Supplementary Figure 3. S. aureus PGN but not B. subtilis PGN induced production of IgG ANA in MRL/lpr mice. MRL/lpr mice were treated with PBS, S. aureus PGN, or B. subtilis PGN for 12 weeks. The serum and urinary markers were assessed at the end of the study in mice at 18 weeks of age. (A) Serum levels of IgG ANA. (B) Urinary albumin versus creatinine BUN (albumin/cr) and serum urea and creatinine in treated MRL/Lpr mice.

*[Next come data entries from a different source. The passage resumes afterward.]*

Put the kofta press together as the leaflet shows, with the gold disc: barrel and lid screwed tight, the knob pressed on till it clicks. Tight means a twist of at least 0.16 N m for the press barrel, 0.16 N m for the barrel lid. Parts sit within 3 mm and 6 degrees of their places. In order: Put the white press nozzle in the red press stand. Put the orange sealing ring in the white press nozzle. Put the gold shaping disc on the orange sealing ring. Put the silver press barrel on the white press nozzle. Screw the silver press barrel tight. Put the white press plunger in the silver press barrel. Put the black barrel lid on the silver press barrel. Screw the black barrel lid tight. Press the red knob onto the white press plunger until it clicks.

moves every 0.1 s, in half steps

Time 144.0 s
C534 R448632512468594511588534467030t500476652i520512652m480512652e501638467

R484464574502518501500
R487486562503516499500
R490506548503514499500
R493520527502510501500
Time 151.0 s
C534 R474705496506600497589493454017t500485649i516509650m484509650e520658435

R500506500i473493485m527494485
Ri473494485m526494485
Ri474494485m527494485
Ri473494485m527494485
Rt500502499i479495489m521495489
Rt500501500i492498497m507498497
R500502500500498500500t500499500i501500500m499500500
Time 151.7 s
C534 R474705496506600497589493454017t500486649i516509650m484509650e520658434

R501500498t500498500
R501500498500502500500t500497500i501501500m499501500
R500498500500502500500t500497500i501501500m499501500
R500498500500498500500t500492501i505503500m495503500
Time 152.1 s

Statistical analysis used non-parametric Mann-Whitney U tests.

Supplementary Figure 4. For spleen B cell BCR sequencing, spleen B cells were isolated using MACS at the end of C57/B6 mouse study, cells were stained with dsDNA antigen, and anti-dsDNA IgG+ B cells were sorted using flow cytometry (gating on IgG+ cells).

Supplementary Figure 5. Plasma levels of S. aureus DNA based on markers of renal function and treatment regimens. Plasma levels of S. aureus DNA in different patients with SLE based on levels of serum albumin, BUN, creatinine, urinary protein, and ratio of urinary protein to creatine (A) and different treatment regimens, including glucocorticoids, antimalarials, antithrombotics, and immunosuppressives (B).

Supplementary Figure 6. Comparison of IgG2b CSR induction in response to S. aureus PGN and heat inactivated S. aureus PGN. Unmanipulated B cells were isolated from splenocytes of 8- to 12-week-old female C57BL/6 mice, and stimulated with 10 μg/mL of untreated S. aureus PGN or heat inactivated S. aureus PGN (PGN-SA-HI, 56°C for 30 min) for 72 hours in vitro. The percentages of proliferating IgG2b+ B cells (%CFSElowIgG2b+ in IgG2b+B220+ cells) were calculated. No difference was observed in two groups of PGN.

Supplementary Table 1. Antibodies used in this study.

Supplementary Table 2. Demographic, clinical, and laboratory characteristics.

Data Availability Statement

Data are available in Mendeley Data (doi:10.17632/m8sz7s7zgz.1).